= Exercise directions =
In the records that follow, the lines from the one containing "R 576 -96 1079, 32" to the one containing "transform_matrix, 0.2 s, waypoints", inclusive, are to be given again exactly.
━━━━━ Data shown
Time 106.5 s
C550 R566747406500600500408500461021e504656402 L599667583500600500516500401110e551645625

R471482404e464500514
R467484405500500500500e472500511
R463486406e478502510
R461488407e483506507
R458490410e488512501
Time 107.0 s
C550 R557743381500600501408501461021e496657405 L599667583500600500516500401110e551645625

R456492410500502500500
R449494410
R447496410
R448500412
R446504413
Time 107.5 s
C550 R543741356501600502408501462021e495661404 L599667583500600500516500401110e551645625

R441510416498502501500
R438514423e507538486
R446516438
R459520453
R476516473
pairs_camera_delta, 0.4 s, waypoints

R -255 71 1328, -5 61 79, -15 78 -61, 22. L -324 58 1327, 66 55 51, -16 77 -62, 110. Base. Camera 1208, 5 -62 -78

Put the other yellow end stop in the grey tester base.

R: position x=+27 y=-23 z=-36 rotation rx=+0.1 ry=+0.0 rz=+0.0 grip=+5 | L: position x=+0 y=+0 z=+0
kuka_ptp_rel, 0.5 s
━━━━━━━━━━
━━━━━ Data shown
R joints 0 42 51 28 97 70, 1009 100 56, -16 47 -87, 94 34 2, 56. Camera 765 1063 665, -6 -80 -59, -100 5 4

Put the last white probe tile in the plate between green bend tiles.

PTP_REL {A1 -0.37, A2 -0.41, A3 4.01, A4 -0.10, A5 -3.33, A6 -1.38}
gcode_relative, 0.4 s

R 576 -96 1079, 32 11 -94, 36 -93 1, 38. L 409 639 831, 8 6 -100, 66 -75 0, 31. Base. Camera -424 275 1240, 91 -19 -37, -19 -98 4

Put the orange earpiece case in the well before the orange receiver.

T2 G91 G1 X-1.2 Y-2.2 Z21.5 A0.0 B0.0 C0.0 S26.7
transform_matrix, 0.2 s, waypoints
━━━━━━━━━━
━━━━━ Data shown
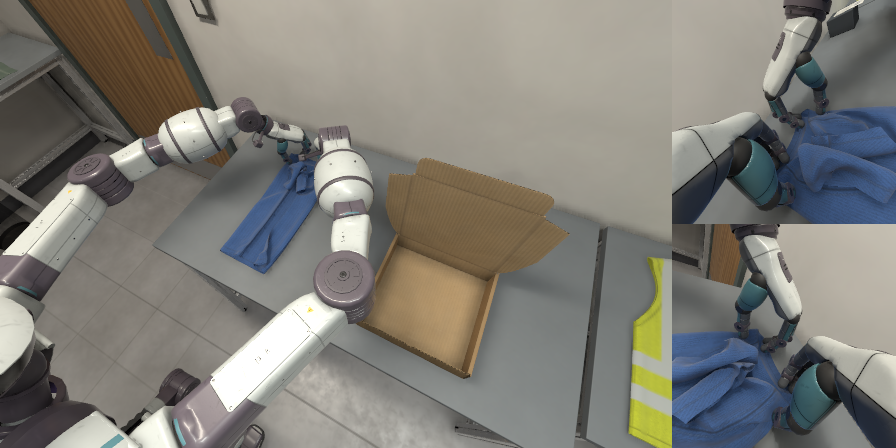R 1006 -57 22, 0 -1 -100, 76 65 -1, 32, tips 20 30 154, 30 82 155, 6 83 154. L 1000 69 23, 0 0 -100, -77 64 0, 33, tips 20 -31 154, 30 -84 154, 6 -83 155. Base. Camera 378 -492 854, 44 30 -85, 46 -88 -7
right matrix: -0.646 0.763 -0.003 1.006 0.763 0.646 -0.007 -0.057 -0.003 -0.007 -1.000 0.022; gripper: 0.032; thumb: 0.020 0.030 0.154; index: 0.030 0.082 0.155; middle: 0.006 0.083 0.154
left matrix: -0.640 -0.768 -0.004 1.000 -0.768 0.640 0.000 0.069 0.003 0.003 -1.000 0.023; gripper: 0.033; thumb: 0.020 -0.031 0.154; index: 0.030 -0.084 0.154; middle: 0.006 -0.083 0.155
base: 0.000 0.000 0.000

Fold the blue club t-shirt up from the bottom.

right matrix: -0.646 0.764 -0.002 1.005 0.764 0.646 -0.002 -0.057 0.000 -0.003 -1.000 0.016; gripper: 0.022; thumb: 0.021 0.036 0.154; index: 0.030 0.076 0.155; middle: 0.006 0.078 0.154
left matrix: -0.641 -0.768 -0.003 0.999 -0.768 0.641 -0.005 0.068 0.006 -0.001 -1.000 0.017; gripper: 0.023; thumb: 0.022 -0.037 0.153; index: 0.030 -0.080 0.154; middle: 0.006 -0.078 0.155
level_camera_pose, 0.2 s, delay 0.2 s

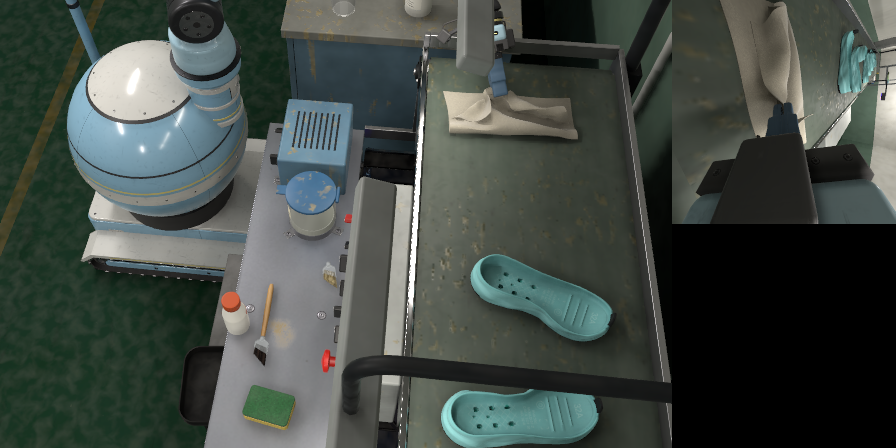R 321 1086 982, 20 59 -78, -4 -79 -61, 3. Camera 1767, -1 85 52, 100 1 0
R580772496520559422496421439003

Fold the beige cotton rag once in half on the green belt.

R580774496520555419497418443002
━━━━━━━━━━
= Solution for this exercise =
R 576 -96 1079, 32 11 -94, 36 -93 1, 38. L 409 639 831, 8 6 -100, 66 -75 0, 31. Base. Camera -424 275 1240, 91 -19 -37, -19 -98 4

Put the orange earpiece case in the well before the orange receiver.

T2 G91 G1 X-1.2 Y-2.2 Z21.5 A0.0 B0.0 C0.0 S26.7
transform_matrix, 0.2 s, waypoints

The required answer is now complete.